Qu’est-ce qui vous a le plus marqué dans ce baptême international ?

Le rythme m’a surpris un peu. Il y en a énormément, il faut être sur le qui-vive en permanence. Après, nous sommes tout de même habitués à avoir de grosses oppositions dans notre championnat. Le contexte change après : c’est une sélection, il y a une ambiance particulière, plus de pression… C’est un grand moment de participer à cette aventure. Je profite à fond de tout ce qui m’arrive.

Comment avez-vous vécu les derniers instants avant le coup d’envoi ?

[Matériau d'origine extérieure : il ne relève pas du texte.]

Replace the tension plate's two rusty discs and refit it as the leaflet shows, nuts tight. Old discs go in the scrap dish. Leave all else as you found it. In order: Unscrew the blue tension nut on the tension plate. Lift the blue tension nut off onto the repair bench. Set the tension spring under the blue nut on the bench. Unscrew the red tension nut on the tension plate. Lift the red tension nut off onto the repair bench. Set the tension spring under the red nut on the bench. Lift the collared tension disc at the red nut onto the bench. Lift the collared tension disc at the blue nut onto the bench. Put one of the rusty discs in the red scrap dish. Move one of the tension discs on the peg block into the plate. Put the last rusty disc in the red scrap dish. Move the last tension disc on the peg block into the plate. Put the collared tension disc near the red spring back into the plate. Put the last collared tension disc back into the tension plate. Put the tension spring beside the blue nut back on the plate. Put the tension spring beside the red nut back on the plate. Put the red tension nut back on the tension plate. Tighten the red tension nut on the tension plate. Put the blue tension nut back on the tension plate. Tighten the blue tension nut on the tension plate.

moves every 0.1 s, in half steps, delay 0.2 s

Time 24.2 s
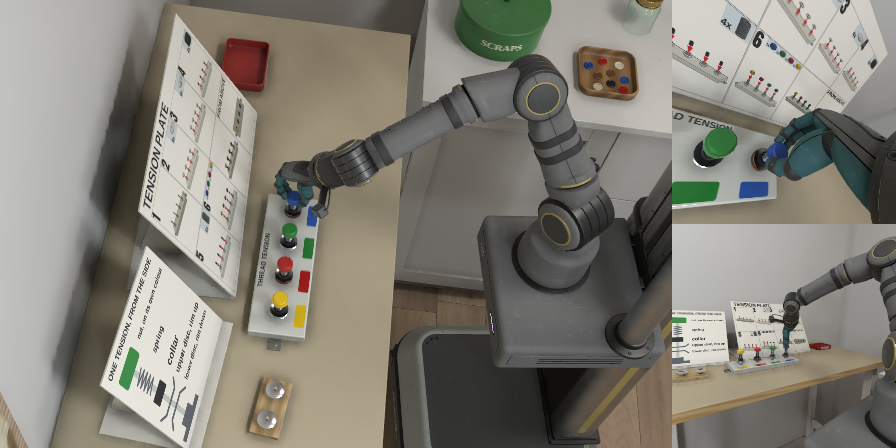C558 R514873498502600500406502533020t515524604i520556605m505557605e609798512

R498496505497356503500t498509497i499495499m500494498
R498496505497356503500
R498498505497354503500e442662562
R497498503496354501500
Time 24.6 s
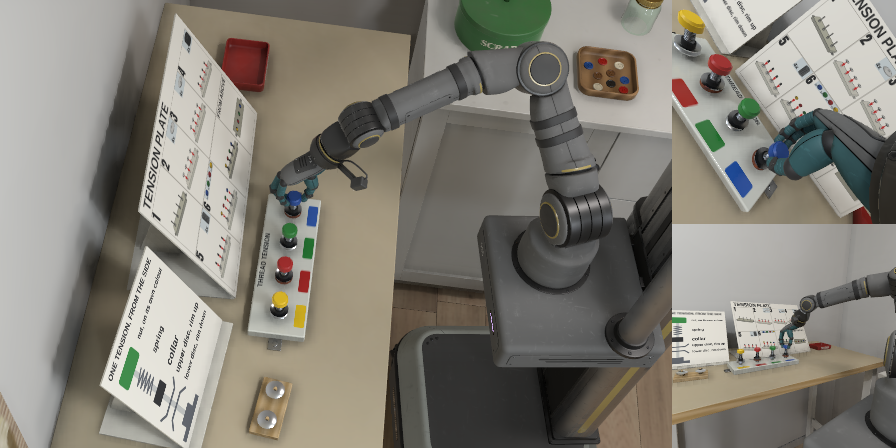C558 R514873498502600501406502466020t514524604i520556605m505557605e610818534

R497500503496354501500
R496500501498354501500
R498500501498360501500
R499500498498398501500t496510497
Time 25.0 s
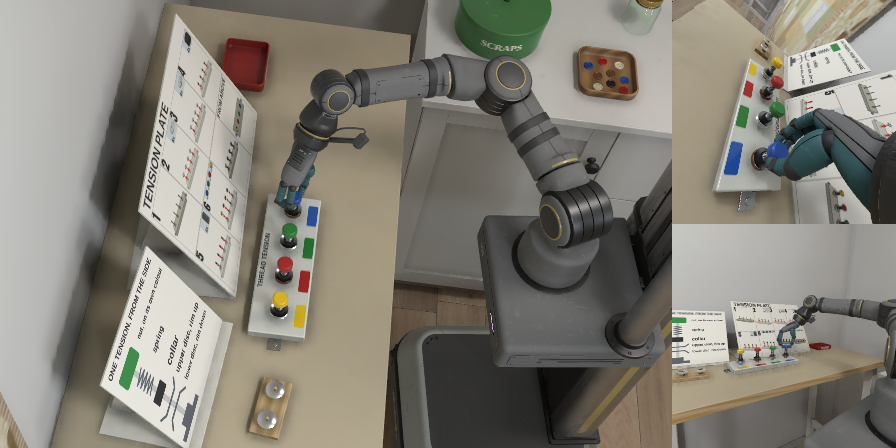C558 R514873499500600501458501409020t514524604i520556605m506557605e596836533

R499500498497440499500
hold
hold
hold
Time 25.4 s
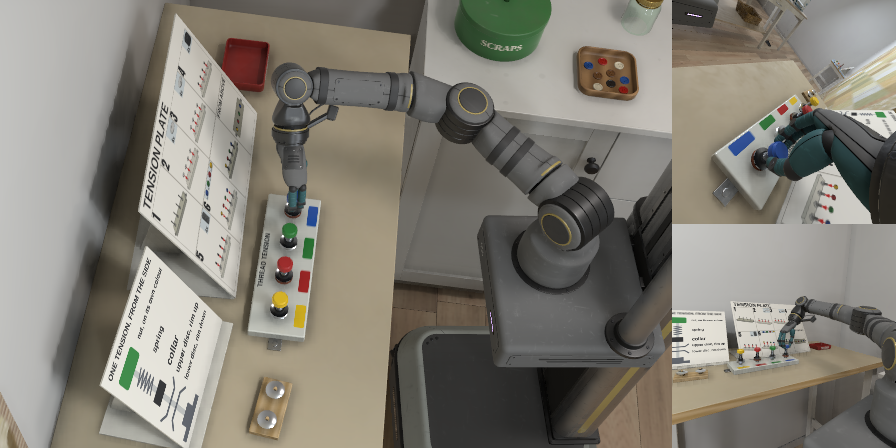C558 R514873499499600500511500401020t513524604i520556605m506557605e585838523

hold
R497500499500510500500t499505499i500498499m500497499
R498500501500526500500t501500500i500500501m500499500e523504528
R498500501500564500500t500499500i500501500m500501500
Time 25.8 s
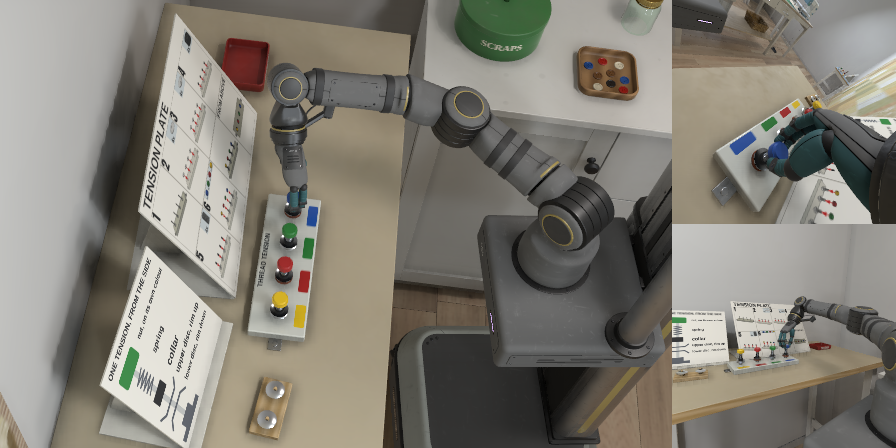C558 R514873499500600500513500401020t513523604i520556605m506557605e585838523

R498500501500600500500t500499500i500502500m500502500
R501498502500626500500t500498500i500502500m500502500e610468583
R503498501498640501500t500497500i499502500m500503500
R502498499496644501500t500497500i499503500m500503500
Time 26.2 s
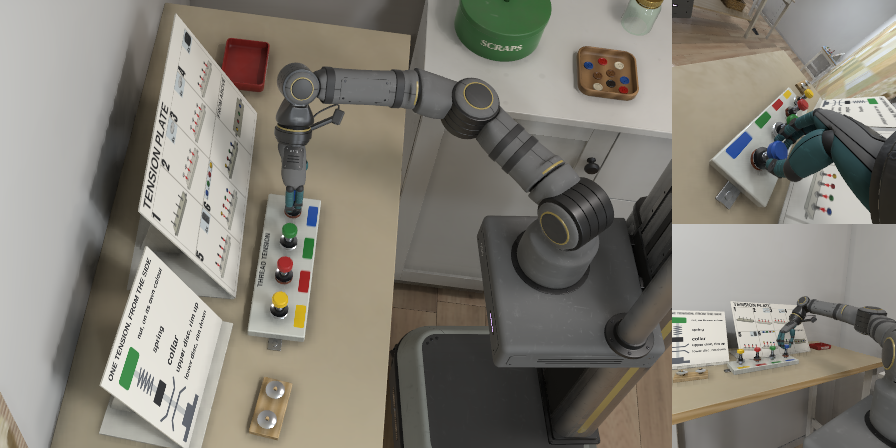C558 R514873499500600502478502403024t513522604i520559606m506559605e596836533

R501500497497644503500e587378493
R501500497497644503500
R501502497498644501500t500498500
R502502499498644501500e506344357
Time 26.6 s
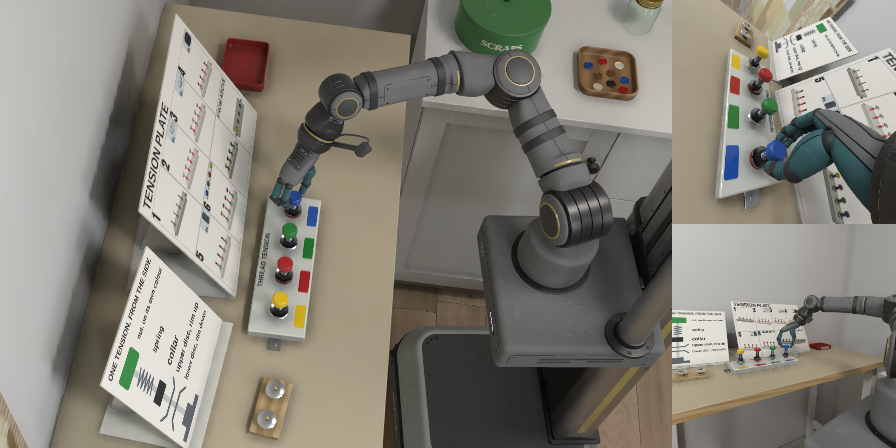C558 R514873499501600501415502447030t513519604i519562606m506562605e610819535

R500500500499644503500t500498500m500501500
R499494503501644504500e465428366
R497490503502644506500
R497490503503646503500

J’avais essayé d’anticiper cet avant-match. Pendant l’hymne, j’avais presque envie de sourire. Mais je me suis dit que ce n’était peut-être pas le moment. Ça restera un instant magique. J’ai géré mes émotions positivement en pensant à ma famille et à mes amis qui ont dû être très émus. Je me suis avant tout focalisé sur mon match.

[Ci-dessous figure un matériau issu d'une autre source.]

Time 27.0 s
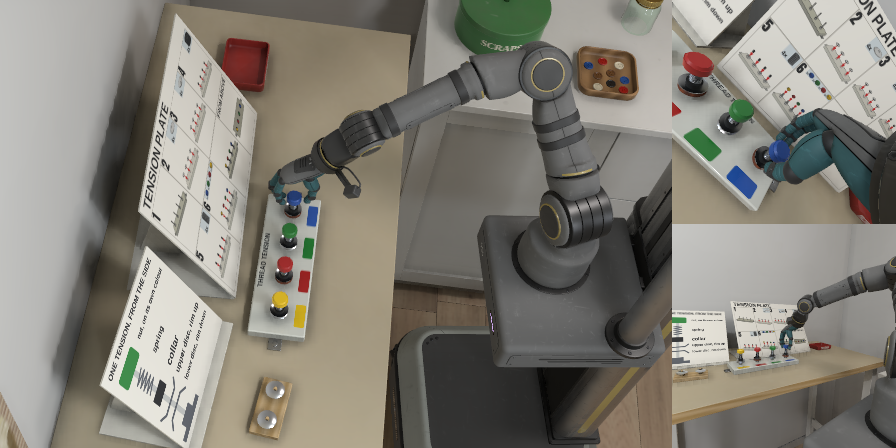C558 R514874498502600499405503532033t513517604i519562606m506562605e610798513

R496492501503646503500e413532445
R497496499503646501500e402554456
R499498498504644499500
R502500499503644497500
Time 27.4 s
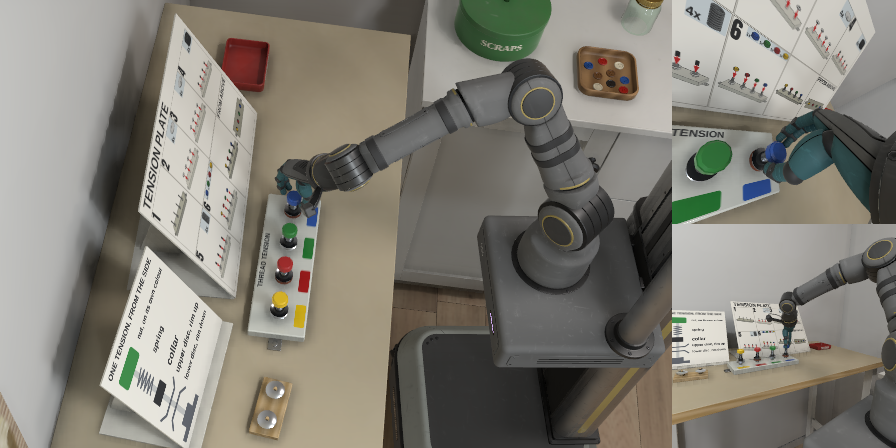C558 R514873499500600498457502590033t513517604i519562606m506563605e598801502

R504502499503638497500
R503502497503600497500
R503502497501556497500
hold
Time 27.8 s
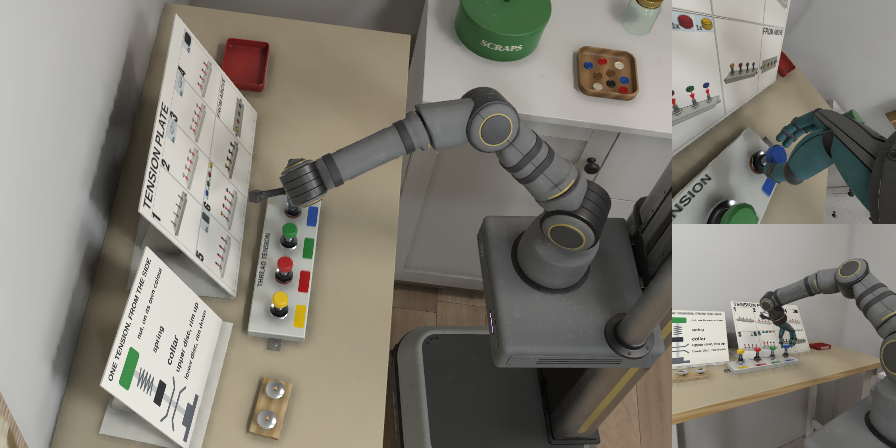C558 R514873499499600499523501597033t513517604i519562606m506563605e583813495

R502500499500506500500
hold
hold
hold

Vous en voulez-vous de n’avoir pas réceptionné le coup d’envoi à l’origine du premier essai canadien ?

Forcément, parce que derrière, il y a essai. Les erreurs et les boulettes, ça arrive. Je ne me souviens pas très bien de l’action. J’ai pris un KO sur le coup et quand je suis retombé, je ne savais plus où j’étais. Ça fout les boules. Il va falloir travailler les réceptions de coup de pied même si je le fais déjà beaucoup.

En quoi cette action vous a-t-elle déstabilisé ?

Oui, je m’en suis voulu mais si à chaque erreur, tu te mets la tête au fond du seau, tu n’avances jamais. Il a fallu passer à autre chose. La mi-temps m’a heureusement permis de reprendre mes esprits après avoir été sonné.